After shooting my first deer, a second deer came out of the thicket and presented me with a shot opportunity. I was still shaking and had sat down so I looked away and took a few deep breaths until my “deer fever” was under control. Then I slowly drew my bow back and placed the pin right behind the deer’s shoulder. Once I had a tiny spot on the deer I slowly squeezed the trigger until it surprised me and went off. It is important that you don’t pull the trigger and force the shot, this will only lead to bad shot placement and will wound a deer instead of killing it, trust me I know and you don’t want to find out.
When you see a buck and you know it’s a big buck that you want to shoot, then stop looking at its antlers. This will only make you more nervous and put more unnecessary thoughts in your head. Instead, focus on where the deer is traveling and where your shot opportunity will come from. Then pick out a tiny spot behind the shoulder, slowly draw your bow back and take aim. If the deer is moving you may want to grunt with your mouth to stop the deer if you are not comfortable shooting at a moving target. Once the deer has stopped to investigate the origin of the sound – that’s you up in the tree – then squeeze the trigger with even pressure until it fires and the arrow hits its mark.
After the arrow is release hold your form and watch the spot you aimed for on the deer. Once the deer is hit you should quickly reload incase a second shot presents itself. This is another thing to note – if you have the opportunity for a second shot do not think if you should take it or not, just take it because you won’t have a third opportunity. The second deer I shot had the arrow find the deer’s shoulder and rolled the deer twice before she laid still at 30 yards away. I should have nocked a second arrow and shot her through the lungs while she was laying down. Unfortunately, I made the mistake of saying to myself “well, she’s laying down so she must be hit good, she won’t be going anywhere.” Boy way I wrong, the doe got up after 2 minutes and “walked it off” like a quarterback taking a hit. I was completely dumbfounded and extremely mad at myself for passing on a finishing shot. Always take a finishing shot if you can. If the deer isn’t lying motionless in front of you, it could probably use another shot, so take it. I once put four arrows through a spike that I shot at 15 yards with a spine shot. I had broke his back on the first shot, but he dragged himself about 10 more yards and I shot him about every 3 yards until he was finished moving. It was unnecessary in this case, but I would rather overshoot a deer and make sure it was dead than wound a deer and have it run off and die days later.
A good way to practice this is to take a 3D deer target into the field with you and practice shots on the 3D target from various angles and distances. If I had practiced this a lot more I may have been able to place better shots on the deer I have released arrows on. One thing that’s for sure is that practice and actual hunting situations are not the same. I can shoot with the best of them at targets all day long, but when the moment of truth arrives, sometimes I loose it mentally. Stay focused, stay calm, breathe, and slowly squeeze that trigger when you are presented with a shot opportunity. And remember, if you have any doubts then don’t take the shot. It’s better to let an animal go and hope for a second chance another day than to wound a deer and leave it for the coyotes.

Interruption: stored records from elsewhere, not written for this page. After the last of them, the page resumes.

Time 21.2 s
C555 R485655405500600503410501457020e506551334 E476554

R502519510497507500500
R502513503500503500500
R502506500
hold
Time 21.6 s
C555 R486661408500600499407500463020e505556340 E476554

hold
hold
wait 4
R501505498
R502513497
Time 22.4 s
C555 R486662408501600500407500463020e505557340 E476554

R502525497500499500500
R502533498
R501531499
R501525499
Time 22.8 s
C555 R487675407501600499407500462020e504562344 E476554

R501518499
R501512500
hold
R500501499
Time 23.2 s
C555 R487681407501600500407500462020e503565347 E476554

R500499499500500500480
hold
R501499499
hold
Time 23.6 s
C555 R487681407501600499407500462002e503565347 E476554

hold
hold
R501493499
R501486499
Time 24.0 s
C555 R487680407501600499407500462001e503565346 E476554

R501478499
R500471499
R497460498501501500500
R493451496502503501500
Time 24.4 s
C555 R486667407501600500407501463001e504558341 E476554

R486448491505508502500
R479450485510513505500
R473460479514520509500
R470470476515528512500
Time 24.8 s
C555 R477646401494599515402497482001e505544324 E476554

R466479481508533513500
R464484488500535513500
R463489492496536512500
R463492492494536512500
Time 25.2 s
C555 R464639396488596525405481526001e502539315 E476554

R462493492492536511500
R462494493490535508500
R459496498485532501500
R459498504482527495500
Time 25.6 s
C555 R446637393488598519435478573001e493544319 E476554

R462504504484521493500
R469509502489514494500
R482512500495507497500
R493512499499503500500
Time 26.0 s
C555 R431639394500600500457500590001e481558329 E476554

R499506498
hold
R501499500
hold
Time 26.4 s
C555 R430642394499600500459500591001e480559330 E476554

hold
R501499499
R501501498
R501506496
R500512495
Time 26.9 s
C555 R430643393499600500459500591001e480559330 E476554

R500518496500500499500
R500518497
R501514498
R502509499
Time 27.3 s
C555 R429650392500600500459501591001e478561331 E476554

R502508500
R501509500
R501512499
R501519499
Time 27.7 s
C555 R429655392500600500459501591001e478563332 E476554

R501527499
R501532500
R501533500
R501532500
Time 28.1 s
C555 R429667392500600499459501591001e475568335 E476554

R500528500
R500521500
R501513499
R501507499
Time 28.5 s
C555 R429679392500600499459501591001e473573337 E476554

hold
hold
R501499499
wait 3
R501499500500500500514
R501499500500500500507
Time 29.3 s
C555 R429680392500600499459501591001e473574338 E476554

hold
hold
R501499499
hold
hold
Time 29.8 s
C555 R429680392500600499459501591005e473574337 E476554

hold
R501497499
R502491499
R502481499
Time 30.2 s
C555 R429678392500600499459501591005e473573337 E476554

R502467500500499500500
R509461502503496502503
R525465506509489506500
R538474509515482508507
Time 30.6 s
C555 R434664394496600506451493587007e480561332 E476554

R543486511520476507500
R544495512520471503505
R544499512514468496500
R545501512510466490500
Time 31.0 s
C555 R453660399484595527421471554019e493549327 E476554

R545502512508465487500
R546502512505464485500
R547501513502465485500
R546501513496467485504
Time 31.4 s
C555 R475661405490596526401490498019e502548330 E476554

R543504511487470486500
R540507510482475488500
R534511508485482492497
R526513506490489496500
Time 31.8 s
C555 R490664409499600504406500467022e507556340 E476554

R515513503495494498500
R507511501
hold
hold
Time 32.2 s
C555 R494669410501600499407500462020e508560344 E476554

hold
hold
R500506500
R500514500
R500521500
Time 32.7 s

Keep Your Bowhunting Skills Sharp with 3D Shooting
Over the last few weekends we’ve been headed over to Blue Mountain Sportsman Center to shoot 3D. The course has been a lot of fun to shoot. There’s several targets to shoot at including deer, turkey, bear, and fox. The terrain makes it very realistic practice for hunting with shots at inclines and declines to simulate actual hunting scenarios.
One thing I like to do is shoot from the furthest stakes and guess the yardage. Then after we all shoot we range the target to see how close we were to guessing the distance. This really helps me to learn how to judge distance in the field and is a valuable tool for when an animal catches you off guard in the field. Shooting from the furthest stakes also make the closer shots seem easier.
If you haven’t been out shooting 3D this summer then you better hurry up and get out there because hunting season will be here before you know it. Blue Mountain Sportsman Center is open Thursday – Sunday and holidays. Shooting a round of 3D costs $12 with a county park pass and is $15 without a park pass.
Indoor Archery Leagues at Extreme Archery
Team NYB will be joining the Hunter League at Extreme Archery set to begin on September 3rd. The Hunter League will be held on Fridays for 6 weeks and feature various animal targets.
We’re looking forward to participating in the league and sharpening our skills for the upcoming season. The indoor league is a great way to meet fellow archers and practice shooting under a little bit of pressure!
Here are the details on the Indoor Archery Leagues at Extreme Archery:
Kids League ($70, 8 weeks)
– begins Saturday, September 4th @ 10:00am
300 Target League ($90, 7 weeks)
– begins Wednesday, September 1st @ 6:30pm
Hunter League ($90, 6 weeks)
– begins Friday, September 3rd @ 6:30pm
Traditional League (TBD)
– call to find out more
To sign up for any of the Indoor Archery Leagues call Extreme Archery at 914-777-7500.
Extreme Archery is located at 801 East Boston Post Rd, Mamaroneck, NY 10543.
How to Set the Perfect Treestand
This is something new I’m adding to my arsenal of tricks this season to help me set the perfect stand (works for trail cams too)! It’s called the Photographer’s Ephemeris, a tool designed to help landscape photographers take the perfect picture at sunrise or sunset.
The tool allows you to pick a location, date and time to see exactly where the sun and moon will be. This allows you to follow the path of the sun and moon on any given date and at any given time.
So how does this help the hunter? Simple. It allows the hunter to find a stand location on the map and then see how the sun will rise and set during the hunting season so that the sun is never in the hunter’s eyes.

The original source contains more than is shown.